2 Both deliberative and agonistic politics are non-majoritarian. Common to these two conceptions of democracy is the idea, maybe, of a talk-centric style of decision making, instead of a voting-centric style. It is understood here that outcomes should be determined by discursive performances rather than numbers. Contrarily to aggregative and majoritarian theories of democracy, both these conceptions aim at transforming preferences of participants in a qualitative way, either by rational conviction or passionate conversion. Theoretically speaking, both these theories could benefit from non-majoritarian consociational institutional settings. For example, while some deliberative theory advocates (like Dryzek) 1 are rejecting consociational institutions as being elitist, other advocates instead assume that elements of deliberative politics such as listening, showing respect, justifying positions in case of dissent, and finding consensual solutions are embedded in the very structure of consociational democracies. 2 Thus, Habermasians, such as Jürg Steiner and his collaborators, are already in the process of applying discourse ethics to existing consociational practices, though for mere convenience and not in the least for the sake of general theoretical answers and justifications of consociational institutions. To my knowledge, only Rawls actually did offer a full-fledged deliberative consociational theory, namely through his ideas of Political Liberalism, overlapping consensus, and the Society of Peoples.

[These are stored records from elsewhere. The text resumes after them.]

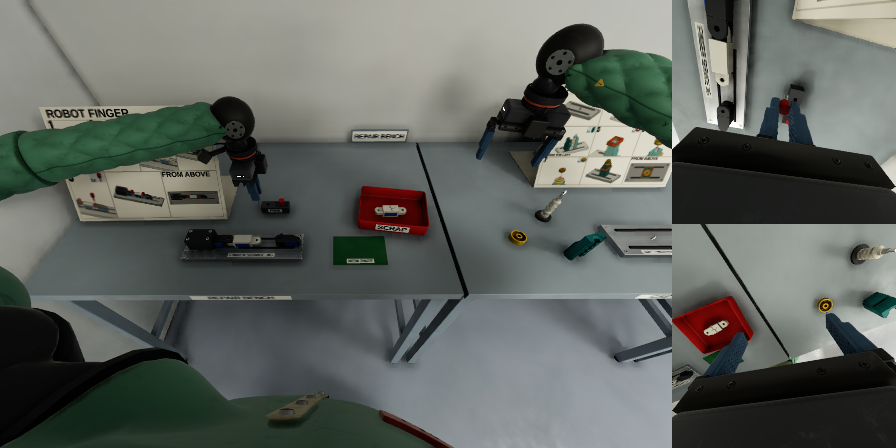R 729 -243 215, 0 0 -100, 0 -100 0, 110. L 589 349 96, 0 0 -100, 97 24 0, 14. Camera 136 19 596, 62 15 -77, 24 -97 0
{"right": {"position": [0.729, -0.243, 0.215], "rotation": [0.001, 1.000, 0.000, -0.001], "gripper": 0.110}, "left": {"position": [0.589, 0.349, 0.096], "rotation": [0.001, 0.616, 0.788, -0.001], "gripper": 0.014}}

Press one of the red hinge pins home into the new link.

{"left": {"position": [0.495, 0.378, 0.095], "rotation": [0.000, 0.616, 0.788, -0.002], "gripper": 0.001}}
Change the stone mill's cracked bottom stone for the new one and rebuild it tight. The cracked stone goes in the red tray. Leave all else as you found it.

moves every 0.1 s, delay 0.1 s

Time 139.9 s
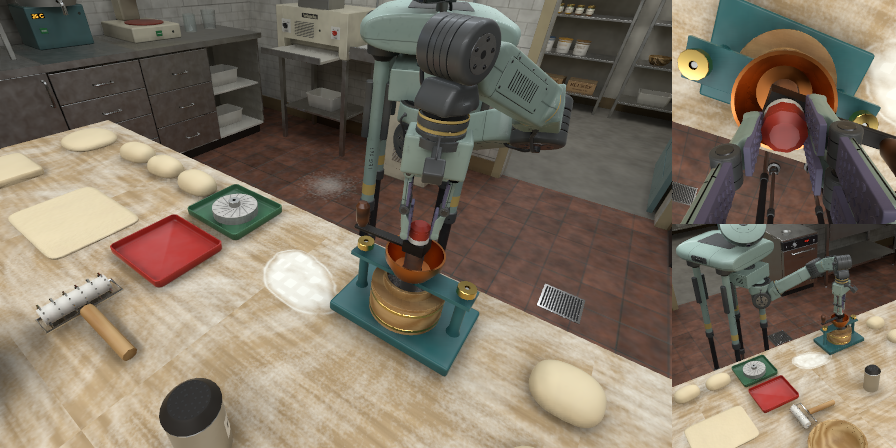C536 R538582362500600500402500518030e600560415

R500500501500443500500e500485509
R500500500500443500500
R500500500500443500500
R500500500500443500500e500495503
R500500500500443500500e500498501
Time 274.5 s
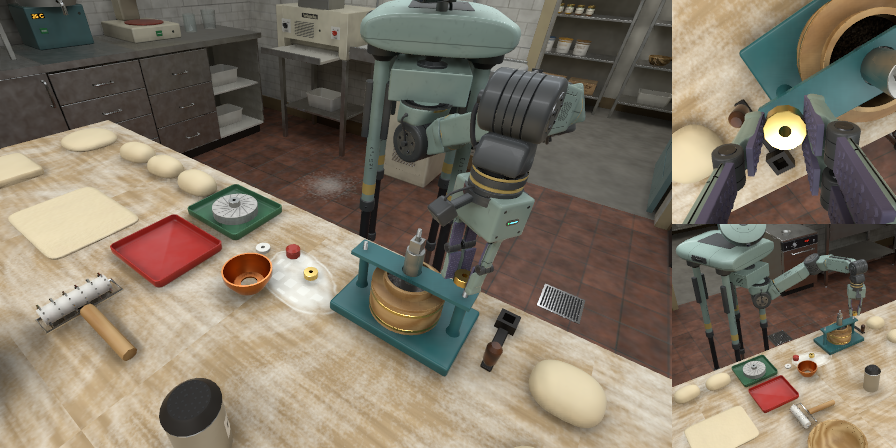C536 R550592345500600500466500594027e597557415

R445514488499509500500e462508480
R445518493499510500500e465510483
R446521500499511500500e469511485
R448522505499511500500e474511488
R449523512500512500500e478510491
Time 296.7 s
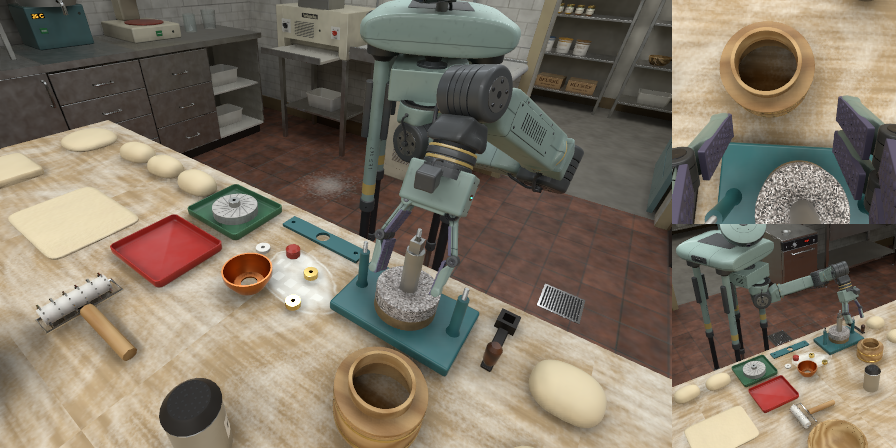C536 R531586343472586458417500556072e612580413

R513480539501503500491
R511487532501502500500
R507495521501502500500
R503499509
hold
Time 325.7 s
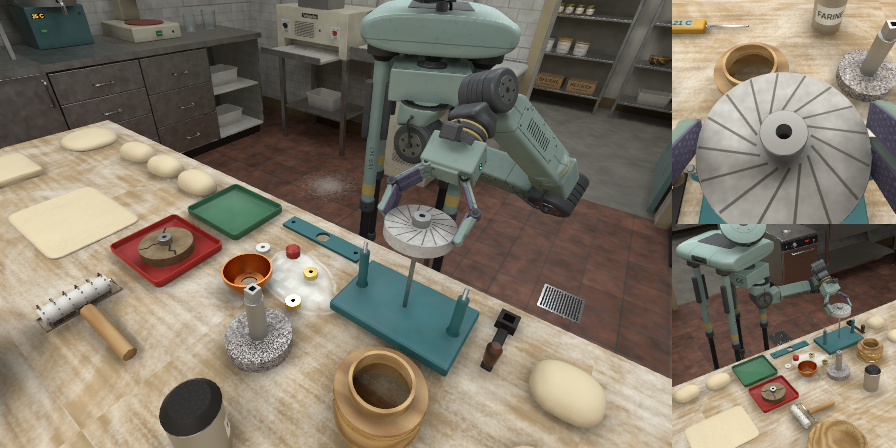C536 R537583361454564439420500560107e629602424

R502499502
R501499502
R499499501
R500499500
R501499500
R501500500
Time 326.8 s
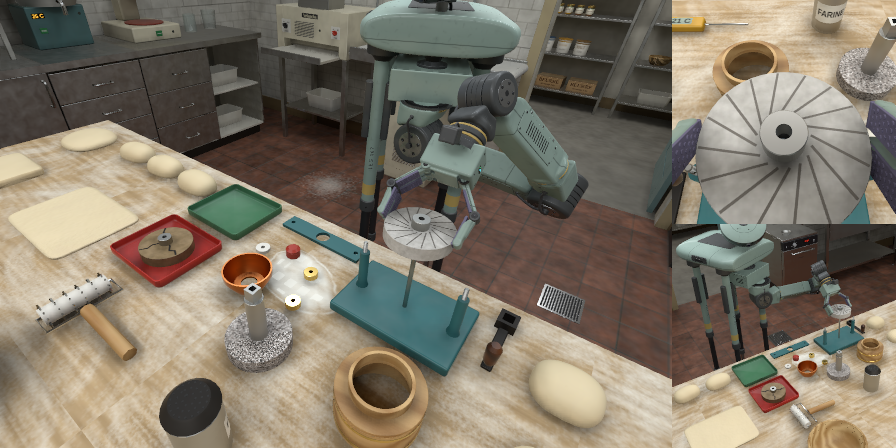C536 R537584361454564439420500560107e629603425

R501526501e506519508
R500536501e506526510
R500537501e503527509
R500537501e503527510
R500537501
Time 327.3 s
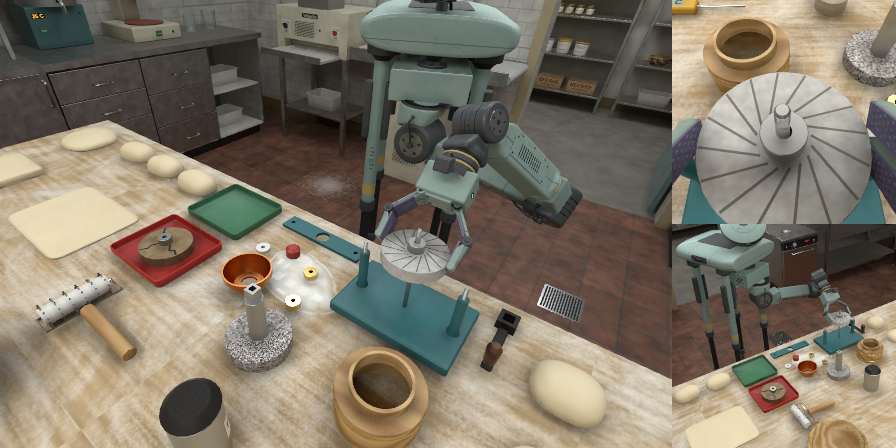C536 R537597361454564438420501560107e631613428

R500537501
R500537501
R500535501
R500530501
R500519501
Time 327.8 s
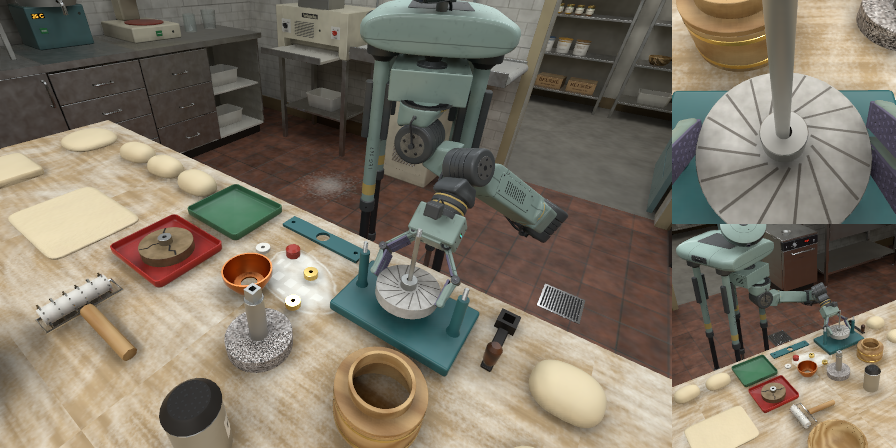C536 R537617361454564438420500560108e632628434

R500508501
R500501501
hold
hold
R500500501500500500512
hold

Now, my personal intuition here is that consociational democracies (particularly postcolonial patriotic consociations) are best suited for an agonistic politics. The following is my attempt at defining the agonistic consociation. ***

3 What I call the agonistic state is a non-aggressive yet patriotic, self-determining and self-overcoming state. Following Chantal Mouffe s definition of democratic politics, the agonistic state too may be seen as one that wishes to turn enemy states to adversaries. 3 Internally the agonistic state is an arena for participating patriotic citizens who, while promoting a common cultural identity, are open to internal dissensus. However, contrarily to Mouffe (or what I take to be her point of view), the agonistic state need neither be liberal nor secular (and neither conservative nor theocratic). It could be instead communitarian or a non-aggressive decent hierarchy in Rawlsian meaning, provided only it insures for its citizens or members specifically agonistic rights and duties. In such (let s call it) a post-liberal state, agonistic-democratic rights would be different, not only from conventional liberal-democratic rights of individuals, but even from the minimal human rights granted to a decent nonliberal community members in Rawls s Law of Peoples. Agonistic rights and duties are basically about individuation in matters of identity interpretation and cultural meaning; (a) rights to critical contestation of monopoly and/or herd restrictions and (b) duties of moral integrity and innovative competition. *** What is a decent hierarchical society according to Rawls? And, under what circumstances can it provide agonistic rights and duties for its citizens? Rawls 4 gives an example of an imaginary decent hierarchical Muslim people whom he names Kazanistan. Kazanistan, he says, honors and respects human rights, and its basic structure contains a decent consultation hierarchy, thereby giving a substantial political role to its members in making political decisions. [64]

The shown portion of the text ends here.